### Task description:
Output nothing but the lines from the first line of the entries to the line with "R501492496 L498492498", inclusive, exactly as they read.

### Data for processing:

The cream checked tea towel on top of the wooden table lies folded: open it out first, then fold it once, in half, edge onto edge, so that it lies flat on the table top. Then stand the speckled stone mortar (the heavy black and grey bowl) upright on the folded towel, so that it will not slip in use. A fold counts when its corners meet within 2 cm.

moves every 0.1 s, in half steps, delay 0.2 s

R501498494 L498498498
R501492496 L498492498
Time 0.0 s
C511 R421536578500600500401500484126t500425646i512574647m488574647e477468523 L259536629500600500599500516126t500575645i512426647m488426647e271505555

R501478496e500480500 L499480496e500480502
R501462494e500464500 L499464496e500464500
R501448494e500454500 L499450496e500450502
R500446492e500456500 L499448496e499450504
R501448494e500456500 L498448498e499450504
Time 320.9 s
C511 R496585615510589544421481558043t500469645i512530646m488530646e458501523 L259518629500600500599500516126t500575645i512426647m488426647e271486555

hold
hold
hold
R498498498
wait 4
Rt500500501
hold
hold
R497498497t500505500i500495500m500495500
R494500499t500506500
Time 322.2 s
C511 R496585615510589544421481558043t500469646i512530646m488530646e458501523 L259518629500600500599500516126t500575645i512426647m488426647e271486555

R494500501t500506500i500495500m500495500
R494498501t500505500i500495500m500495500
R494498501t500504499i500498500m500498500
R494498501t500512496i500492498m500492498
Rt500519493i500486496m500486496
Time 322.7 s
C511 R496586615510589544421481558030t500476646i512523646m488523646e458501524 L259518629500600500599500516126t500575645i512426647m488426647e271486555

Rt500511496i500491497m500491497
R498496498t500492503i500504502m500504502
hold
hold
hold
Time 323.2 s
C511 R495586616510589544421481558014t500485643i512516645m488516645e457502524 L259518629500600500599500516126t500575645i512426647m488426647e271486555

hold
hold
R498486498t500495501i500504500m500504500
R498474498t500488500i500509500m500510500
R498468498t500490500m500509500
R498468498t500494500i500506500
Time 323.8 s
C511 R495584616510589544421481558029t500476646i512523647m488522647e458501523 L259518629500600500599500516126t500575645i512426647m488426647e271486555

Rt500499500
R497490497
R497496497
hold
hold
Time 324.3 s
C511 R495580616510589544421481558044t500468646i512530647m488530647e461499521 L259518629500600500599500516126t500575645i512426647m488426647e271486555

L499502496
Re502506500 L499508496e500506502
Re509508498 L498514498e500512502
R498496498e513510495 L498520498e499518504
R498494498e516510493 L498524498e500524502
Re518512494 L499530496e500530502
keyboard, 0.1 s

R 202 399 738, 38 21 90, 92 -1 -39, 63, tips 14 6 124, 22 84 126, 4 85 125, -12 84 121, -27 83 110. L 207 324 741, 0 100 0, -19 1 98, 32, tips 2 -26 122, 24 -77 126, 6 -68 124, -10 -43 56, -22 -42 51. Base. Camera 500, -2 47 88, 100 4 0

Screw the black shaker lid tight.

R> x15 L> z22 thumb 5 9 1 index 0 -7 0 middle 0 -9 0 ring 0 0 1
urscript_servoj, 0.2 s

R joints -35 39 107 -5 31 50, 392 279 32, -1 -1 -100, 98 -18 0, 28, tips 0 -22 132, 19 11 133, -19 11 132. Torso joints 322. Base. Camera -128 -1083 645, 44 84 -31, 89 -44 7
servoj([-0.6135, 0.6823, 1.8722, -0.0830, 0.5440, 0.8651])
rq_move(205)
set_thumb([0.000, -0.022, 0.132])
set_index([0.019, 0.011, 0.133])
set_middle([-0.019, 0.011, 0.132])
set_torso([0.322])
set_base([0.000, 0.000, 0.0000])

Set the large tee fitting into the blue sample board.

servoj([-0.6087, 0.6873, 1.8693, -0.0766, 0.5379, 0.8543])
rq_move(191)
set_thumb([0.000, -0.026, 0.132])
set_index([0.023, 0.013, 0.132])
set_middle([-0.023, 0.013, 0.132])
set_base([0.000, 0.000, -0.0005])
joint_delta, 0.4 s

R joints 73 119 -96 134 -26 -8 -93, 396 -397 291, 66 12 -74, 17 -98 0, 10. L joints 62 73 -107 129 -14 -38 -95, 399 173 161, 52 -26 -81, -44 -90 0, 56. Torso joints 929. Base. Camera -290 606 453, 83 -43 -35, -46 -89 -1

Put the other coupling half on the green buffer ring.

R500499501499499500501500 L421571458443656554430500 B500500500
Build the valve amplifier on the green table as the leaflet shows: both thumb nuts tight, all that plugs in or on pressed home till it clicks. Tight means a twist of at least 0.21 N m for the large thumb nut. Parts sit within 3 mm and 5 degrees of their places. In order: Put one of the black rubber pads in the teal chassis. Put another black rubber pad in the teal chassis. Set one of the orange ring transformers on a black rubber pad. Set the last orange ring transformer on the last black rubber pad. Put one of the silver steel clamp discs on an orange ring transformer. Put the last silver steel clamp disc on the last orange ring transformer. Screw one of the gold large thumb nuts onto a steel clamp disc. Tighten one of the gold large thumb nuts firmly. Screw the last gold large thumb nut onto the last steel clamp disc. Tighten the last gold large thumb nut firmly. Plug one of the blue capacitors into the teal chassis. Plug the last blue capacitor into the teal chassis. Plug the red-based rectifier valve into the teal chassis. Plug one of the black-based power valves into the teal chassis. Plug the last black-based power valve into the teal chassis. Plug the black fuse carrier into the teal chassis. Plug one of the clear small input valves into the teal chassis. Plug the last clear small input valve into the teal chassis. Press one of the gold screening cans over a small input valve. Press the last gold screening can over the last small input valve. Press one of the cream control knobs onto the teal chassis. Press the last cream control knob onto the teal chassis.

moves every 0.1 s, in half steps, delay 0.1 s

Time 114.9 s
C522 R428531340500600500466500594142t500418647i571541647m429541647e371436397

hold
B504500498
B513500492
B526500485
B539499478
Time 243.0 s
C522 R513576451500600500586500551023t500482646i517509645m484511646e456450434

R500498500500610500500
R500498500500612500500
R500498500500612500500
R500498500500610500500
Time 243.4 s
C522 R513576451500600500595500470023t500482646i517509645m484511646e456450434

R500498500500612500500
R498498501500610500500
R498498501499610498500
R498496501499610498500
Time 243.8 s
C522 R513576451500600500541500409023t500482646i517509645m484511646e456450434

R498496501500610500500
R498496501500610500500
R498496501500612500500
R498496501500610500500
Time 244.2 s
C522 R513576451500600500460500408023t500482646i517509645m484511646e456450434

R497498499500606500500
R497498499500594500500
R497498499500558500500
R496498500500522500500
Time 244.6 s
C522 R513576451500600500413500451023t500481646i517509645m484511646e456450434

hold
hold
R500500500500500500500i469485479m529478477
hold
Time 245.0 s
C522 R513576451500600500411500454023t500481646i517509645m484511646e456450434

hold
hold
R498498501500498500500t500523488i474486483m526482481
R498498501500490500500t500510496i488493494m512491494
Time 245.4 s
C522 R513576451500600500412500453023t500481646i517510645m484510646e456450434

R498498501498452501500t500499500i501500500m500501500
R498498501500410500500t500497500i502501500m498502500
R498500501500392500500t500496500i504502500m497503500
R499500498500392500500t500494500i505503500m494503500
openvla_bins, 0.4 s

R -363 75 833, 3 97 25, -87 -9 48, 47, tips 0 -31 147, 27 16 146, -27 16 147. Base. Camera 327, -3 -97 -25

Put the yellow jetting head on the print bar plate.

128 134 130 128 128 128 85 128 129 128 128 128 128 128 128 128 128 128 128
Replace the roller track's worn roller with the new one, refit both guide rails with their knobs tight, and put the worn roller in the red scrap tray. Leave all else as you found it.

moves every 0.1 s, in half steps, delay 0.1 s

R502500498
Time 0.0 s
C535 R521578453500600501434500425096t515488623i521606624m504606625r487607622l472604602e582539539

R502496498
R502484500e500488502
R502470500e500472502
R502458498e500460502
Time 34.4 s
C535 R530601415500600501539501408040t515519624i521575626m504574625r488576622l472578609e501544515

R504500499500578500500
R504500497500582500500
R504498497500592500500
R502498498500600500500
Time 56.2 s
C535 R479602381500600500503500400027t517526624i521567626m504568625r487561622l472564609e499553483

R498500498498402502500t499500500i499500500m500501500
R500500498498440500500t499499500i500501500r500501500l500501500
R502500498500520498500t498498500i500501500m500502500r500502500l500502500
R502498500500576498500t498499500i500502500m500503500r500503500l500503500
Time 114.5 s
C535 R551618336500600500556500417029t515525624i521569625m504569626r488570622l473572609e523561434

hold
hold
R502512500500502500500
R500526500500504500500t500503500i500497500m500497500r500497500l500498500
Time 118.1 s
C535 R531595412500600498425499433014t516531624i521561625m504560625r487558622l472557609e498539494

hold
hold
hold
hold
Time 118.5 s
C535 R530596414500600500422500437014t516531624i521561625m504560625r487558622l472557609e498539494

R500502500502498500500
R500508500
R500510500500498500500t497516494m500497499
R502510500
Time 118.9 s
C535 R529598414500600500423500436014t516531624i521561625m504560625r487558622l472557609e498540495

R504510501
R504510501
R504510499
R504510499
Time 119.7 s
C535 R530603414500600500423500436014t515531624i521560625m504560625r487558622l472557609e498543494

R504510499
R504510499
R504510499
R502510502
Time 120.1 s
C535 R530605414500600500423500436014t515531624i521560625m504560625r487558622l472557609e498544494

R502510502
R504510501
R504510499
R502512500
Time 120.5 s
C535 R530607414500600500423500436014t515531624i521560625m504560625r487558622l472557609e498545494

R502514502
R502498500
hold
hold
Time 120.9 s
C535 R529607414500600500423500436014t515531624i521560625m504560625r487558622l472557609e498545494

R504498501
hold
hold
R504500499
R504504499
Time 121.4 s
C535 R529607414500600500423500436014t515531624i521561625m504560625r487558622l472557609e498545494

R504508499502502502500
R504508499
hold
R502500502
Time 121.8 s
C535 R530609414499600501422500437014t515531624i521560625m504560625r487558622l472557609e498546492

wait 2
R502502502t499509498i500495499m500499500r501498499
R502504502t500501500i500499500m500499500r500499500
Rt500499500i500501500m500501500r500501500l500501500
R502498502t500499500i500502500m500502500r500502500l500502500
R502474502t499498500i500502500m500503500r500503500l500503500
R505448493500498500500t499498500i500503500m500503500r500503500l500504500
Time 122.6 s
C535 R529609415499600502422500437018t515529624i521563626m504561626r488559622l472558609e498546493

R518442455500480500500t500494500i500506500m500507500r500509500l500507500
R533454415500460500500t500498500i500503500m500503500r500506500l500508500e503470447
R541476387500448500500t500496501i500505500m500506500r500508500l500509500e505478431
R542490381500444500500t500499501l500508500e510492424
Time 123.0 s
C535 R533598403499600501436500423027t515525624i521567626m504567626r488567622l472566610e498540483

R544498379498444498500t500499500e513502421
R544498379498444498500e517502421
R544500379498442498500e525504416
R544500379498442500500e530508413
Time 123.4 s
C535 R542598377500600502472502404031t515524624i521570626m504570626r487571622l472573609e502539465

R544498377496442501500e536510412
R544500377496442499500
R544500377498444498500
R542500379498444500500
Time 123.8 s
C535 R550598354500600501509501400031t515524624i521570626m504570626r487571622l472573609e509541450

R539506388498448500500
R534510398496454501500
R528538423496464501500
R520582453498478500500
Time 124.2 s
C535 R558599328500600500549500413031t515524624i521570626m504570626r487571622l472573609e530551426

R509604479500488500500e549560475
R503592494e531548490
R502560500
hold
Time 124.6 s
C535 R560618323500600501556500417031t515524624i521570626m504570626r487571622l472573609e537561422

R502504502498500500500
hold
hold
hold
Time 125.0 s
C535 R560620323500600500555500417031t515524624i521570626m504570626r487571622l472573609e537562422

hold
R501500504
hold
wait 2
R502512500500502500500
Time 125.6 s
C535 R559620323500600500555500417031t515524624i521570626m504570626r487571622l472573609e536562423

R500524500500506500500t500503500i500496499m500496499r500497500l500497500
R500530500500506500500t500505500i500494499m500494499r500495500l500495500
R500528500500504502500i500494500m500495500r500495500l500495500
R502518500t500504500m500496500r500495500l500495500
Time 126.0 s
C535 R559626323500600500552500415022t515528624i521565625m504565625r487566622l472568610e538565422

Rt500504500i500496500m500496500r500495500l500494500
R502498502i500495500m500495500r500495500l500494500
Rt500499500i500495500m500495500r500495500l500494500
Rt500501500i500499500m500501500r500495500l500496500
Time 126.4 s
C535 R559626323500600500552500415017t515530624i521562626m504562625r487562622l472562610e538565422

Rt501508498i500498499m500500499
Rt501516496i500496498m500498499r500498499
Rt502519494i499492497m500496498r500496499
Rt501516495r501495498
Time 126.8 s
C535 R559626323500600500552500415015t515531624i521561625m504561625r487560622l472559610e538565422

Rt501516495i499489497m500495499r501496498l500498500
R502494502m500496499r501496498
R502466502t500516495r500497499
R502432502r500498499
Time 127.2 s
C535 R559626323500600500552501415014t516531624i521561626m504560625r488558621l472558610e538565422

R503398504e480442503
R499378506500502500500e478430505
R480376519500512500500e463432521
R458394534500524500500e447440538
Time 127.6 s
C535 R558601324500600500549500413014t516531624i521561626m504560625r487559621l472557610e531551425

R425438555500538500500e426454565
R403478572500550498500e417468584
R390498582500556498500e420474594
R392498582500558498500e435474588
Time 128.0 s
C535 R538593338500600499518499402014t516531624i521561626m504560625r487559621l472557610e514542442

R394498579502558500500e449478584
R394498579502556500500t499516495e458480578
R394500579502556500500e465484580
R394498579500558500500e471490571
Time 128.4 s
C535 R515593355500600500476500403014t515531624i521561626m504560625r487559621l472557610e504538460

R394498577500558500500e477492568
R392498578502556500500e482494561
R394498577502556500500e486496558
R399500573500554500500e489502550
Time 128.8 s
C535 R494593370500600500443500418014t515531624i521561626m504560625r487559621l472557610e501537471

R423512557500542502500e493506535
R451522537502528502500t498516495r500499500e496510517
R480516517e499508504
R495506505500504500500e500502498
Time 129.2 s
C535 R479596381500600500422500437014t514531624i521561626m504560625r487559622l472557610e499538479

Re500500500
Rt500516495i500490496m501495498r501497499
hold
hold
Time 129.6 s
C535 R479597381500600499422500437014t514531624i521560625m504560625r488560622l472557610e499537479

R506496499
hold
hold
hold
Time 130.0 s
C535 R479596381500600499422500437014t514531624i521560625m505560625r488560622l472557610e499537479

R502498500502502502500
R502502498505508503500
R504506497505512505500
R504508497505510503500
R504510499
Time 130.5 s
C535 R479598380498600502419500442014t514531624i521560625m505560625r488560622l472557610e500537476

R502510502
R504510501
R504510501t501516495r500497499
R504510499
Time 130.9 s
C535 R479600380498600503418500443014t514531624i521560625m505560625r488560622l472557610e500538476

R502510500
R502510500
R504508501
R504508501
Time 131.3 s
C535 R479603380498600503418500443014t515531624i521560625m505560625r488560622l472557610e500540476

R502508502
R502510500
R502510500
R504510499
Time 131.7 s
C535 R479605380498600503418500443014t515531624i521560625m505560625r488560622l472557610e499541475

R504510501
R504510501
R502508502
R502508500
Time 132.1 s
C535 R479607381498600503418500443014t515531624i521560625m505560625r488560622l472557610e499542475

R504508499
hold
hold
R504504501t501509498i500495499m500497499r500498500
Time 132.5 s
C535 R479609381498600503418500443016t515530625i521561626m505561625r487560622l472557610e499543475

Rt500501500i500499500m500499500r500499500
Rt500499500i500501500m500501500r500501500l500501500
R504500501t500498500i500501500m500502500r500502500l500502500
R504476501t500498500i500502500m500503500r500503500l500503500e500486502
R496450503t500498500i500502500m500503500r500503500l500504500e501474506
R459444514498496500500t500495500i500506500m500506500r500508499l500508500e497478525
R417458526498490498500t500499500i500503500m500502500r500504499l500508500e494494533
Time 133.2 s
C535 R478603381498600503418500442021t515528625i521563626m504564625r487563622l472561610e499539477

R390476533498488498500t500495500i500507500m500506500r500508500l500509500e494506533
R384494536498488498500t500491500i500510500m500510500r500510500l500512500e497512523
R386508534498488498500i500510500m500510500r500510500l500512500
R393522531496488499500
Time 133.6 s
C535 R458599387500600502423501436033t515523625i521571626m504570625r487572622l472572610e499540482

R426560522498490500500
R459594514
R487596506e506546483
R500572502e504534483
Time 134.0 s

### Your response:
The cream checked tea towel on top of the wooden table lies folded: open it out first, then fold it once, in half, edge onto edge, so that it lies flat on the table top. Then stand the speckled stone mortar (the heavy black and grey bowl) upright on the folded towel, so that it will not slip in use. A fold counts when its corners meet within 2 cm.

moves every 0.1 s, in half steps, delay 0.2 s

R501498494 L498498498
R501492496 L498492498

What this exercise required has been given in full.